“里昂,你到底是靠什么吃饭的?”
里昂把玛蒂尔达哄好了,去拿吃的的时候,发现玛蒂尔达发现了自己吃饭的工具——我不是指刀叉,而是指里昂的枪支弹药。
里昂看了她一眼,躲躲闪闪地说道:“清洁工”。
“你的意思是职业杀手?”得益于那个家庭和她的死鬼老爹,玛蒂尔达熟谙黑话,明白了里昂的职业。
“对……”
“酷。”
里昂抬起头来,看到了玛蒂尔达的神色,冰冷、好奇、向往等等神色糅合在一起,还有一种眼神他也见过,那是炽烈的复仇之火。
“什么人都杀吗?”
“不少老人和小孩,这是行规。”
“请人解决那些杀死我弟弟的人渣,需要多少钱?”玛蒂尔达现在没有钱,不过她知道自己家里的存款在什么地方。和里昂一样,玛蒂尔达的父亲也不会把钱存进银行。
“五千一个人头。”
“这样吧,我替你工作,作为交换,你叫我如何做清洁工作,如何?我会帮你买东西,会帮你收拾房间,会帮你洗衣服……”
“不,我不答应。”
“你要我怎么做,我已经无处可去了?”
“你今天过得真够受的,睡觉去吧,明天再说,好吗?”
这一夜,里昂从自己入睡的椅子上醒来,点开了灯,握着装好了消音器的枪走到了床前,玛蒂尔达正在熟睡,十几岁的孩子,天塌地坼也叫不醒。
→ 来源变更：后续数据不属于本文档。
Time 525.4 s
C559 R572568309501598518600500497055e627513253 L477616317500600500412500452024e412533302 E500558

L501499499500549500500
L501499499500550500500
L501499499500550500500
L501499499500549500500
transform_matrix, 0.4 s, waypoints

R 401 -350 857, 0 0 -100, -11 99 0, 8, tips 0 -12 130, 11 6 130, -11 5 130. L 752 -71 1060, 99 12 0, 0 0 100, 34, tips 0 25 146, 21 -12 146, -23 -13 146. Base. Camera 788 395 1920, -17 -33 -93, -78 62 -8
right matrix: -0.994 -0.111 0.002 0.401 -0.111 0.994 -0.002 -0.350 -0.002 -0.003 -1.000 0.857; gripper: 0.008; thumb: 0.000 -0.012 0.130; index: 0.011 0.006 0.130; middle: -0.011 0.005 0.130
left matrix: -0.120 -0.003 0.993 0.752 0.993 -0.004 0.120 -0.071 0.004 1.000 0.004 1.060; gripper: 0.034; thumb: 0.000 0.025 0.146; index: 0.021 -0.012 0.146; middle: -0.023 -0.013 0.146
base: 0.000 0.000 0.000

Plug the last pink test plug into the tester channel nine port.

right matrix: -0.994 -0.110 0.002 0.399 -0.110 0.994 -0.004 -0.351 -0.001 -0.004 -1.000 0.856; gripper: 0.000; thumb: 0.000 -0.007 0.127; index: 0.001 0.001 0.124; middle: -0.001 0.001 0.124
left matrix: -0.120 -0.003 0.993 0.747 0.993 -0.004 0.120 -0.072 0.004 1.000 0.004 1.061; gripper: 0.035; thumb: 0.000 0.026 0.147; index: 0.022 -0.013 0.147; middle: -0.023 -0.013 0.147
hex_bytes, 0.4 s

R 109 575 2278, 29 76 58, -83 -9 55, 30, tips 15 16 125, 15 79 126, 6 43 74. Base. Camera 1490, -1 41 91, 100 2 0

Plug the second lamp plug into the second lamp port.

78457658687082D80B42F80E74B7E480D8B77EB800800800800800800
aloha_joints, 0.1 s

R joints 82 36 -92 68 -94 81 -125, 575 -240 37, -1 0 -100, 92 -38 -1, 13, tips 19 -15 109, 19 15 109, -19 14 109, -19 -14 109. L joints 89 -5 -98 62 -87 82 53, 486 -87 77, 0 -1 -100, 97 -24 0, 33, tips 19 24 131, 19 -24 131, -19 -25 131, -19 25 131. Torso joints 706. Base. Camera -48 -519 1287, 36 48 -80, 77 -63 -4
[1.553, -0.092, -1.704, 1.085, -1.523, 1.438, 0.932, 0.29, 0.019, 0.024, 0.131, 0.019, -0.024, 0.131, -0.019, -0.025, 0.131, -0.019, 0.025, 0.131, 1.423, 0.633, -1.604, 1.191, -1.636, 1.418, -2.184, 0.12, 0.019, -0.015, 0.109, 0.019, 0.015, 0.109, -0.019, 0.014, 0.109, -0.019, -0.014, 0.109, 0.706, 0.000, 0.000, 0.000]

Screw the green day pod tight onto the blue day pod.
他想履行作为杀手的习惯,没人会把个累赘带在身边——更何况玛蒂尔达身上背负着血海深仇,不是累赘,而是麻烦。
但又不想放弃作为杀手的底线,不杀小孩和女人——更何况这个小孩和女人是自己亲自救回来。
他举起枪又放下,在平静的生活和内心的恻隐之间不断犹豫着,最终放弃了这一步。
“明天就把她送走!”里昂下定了决心。
但命运是如此捉弄他,在玛蒂尔达面前,决心往往没用,这个小姑娘好像有一种魔力,能轻易地说服他。
“你救我一定是有理由的,如果你就这么赶我出去,那么就等于你昨天没有开门。如果我离开,今晚就会死,我能感觉到。”
里昂还试图用另一个角度说服她,他觉得玛蒂尔达还是个小女孩,根本干不了清洁工,杀不了人。但玛蒂尔达夺过手枪,冲着大街开了六枪,证明了自己的决心。
所以,赶玛蒂尔达离开的计划失效了,他们俩都得走了。
一大一小走在大街上,里昂拎着枪支弹药,玛蒂尔达抱着里昂最重视的万年青,是那么违和,又是那么的和谐。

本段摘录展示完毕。